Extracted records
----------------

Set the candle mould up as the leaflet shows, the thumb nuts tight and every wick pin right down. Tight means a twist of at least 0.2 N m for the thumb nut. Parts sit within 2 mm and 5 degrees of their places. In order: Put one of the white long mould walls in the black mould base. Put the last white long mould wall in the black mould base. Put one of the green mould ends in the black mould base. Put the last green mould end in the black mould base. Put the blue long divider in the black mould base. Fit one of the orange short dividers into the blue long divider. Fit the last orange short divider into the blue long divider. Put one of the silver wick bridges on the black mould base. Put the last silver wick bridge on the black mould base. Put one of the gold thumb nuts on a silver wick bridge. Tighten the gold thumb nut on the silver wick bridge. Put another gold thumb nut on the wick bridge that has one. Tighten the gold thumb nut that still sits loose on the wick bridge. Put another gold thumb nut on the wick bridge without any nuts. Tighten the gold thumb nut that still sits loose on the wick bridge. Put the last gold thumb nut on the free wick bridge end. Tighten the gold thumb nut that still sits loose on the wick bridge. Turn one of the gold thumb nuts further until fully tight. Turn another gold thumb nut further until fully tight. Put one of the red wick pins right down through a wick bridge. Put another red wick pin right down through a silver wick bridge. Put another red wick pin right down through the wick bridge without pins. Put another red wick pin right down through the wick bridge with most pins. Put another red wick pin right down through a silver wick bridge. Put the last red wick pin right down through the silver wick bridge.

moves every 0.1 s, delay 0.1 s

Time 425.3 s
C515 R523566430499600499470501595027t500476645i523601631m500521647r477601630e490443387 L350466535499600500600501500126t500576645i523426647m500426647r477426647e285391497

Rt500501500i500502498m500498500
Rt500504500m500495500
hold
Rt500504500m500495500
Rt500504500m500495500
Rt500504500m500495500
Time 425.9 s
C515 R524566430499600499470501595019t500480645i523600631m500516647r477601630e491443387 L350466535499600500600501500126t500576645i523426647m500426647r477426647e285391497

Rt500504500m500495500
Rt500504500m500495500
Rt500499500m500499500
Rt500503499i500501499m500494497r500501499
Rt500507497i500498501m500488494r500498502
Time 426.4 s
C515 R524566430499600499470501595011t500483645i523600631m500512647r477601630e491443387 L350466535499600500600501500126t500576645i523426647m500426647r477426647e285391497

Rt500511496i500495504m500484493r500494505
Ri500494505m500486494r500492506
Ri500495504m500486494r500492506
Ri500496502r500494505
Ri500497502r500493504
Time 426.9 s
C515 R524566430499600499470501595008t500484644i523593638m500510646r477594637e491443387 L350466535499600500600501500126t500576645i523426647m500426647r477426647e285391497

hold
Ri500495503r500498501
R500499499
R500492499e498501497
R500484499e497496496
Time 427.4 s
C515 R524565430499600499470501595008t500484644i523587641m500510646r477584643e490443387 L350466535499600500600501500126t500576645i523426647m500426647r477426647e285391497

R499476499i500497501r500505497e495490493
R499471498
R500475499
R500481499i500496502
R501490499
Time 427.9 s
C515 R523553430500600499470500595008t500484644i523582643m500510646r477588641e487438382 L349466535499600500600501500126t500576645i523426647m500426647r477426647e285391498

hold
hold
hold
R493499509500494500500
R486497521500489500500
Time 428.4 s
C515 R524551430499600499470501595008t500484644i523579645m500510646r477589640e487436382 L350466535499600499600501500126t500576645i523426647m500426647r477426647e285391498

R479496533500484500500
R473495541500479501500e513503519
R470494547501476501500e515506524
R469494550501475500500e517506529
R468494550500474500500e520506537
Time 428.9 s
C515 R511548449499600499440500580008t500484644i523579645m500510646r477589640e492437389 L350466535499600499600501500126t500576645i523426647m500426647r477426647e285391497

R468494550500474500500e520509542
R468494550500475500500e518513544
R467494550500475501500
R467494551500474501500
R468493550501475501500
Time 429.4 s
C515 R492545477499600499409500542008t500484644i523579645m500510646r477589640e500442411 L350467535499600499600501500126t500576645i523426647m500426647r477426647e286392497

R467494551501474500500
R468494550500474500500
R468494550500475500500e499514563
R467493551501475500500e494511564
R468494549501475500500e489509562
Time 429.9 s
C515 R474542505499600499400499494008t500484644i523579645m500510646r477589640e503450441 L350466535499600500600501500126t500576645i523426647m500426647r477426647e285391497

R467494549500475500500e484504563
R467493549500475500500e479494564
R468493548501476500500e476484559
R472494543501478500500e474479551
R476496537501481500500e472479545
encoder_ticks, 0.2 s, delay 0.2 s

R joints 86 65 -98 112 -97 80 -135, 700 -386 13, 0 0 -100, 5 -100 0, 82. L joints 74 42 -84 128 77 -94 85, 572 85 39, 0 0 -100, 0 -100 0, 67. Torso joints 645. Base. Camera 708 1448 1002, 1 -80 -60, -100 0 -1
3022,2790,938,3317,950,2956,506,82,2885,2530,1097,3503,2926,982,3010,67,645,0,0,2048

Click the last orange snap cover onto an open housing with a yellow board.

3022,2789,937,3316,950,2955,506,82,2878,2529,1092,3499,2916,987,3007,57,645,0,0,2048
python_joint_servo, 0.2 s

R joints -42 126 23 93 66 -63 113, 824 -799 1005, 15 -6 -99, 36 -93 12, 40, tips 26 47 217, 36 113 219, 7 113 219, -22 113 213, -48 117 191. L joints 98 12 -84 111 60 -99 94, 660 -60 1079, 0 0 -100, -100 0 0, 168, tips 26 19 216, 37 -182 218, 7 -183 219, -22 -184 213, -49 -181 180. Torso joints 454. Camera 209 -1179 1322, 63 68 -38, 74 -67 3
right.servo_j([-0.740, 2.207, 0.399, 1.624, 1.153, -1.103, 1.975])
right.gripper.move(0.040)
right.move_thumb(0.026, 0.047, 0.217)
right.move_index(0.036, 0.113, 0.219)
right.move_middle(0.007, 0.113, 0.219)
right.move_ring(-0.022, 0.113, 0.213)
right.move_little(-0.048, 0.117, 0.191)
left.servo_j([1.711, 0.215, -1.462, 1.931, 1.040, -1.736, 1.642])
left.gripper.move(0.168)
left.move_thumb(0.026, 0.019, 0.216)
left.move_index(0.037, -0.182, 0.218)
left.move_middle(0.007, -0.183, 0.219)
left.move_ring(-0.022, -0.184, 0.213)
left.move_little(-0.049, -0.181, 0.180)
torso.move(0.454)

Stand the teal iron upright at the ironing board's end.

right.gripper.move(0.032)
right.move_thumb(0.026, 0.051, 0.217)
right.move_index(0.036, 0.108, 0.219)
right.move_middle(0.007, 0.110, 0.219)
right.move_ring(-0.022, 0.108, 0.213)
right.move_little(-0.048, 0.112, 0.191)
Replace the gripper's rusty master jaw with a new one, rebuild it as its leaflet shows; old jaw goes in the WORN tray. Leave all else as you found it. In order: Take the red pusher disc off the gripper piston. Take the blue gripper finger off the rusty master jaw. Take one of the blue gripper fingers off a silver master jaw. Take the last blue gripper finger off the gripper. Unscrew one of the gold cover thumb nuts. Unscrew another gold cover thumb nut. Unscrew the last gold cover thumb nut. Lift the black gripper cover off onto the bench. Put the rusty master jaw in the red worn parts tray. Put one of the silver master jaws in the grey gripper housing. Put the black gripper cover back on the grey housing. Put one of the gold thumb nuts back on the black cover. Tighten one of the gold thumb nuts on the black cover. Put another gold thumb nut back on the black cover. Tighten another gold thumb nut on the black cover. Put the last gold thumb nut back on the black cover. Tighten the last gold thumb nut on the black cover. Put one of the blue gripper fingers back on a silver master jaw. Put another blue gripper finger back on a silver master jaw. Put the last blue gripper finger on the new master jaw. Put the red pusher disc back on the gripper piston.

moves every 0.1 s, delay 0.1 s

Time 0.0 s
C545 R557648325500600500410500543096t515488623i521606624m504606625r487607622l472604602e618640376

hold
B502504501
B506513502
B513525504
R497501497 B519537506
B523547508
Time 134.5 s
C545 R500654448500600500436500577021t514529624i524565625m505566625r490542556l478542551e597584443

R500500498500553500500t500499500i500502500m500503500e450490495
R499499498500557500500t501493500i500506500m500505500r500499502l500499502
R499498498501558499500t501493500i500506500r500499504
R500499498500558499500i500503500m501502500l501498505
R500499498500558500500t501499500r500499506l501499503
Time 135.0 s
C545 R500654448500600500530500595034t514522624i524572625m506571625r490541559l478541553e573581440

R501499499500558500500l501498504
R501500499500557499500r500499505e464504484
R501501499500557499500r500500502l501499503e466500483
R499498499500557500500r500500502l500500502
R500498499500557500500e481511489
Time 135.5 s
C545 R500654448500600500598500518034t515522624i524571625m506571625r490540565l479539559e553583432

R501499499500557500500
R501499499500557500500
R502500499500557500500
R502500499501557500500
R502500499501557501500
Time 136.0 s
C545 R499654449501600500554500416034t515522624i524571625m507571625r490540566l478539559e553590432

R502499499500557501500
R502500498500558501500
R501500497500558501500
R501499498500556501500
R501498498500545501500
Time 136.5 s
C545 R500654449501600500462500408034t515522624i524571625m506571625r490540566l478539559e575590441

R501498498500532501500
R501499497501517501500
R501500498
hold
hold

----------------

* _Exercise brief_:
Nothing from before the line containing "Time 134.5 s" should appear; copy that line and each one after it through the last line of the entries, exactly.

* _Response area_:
Time 134.5 s
C545 R500654448500600500436500577021t514529624i524565625m505566625r490542556l478542551e597584443

R500500498500553500500t500499500i500502500m500503500e450490495
R499499498500557500500t501493500i500506500m500505500r500499502l500499502
R499498498501558499500t501493500i500506500r500499504
R500499498500558499500i500503500m501502500l501498505
R500499498500558500500t501499500r500499506l501499503
Time 135.0 s
C545 R500654448500600500530500595034t514522624i524572625m506571625r490541559l478541553e573581440

R501499499500558500500l501498504
R501500499500557499500r500499505e464504484
R501501499500557499500r500500502l501499503e466500483
R499498499500557500500r500500502l500500502
R500498499500557500500e481511489
Time 135.5 s
C545 R500654448500600500598500518034t515522624i524571625m506571625r490540565l479539559e553583432

R501499499500557500500
R501499499500557500500
R502500499500557500500
R502500499501557500500
R502500499501557501500
Time 136.0 s
C545 R499654449501600500554500416034t515522624i524571625m507571625r490540566l478539559e553590432

R502499499500557501500
R502500498500558501500
R501500497500558501500
R501499498500556501500
R501498498500545501500
Time 136.5 s
C545 R500654449501600500462500408034t515522624i524571625m506571625r490540566l478539559e575590441

R501498498500532501500
R501499497501517501500
R501500498
hold
hold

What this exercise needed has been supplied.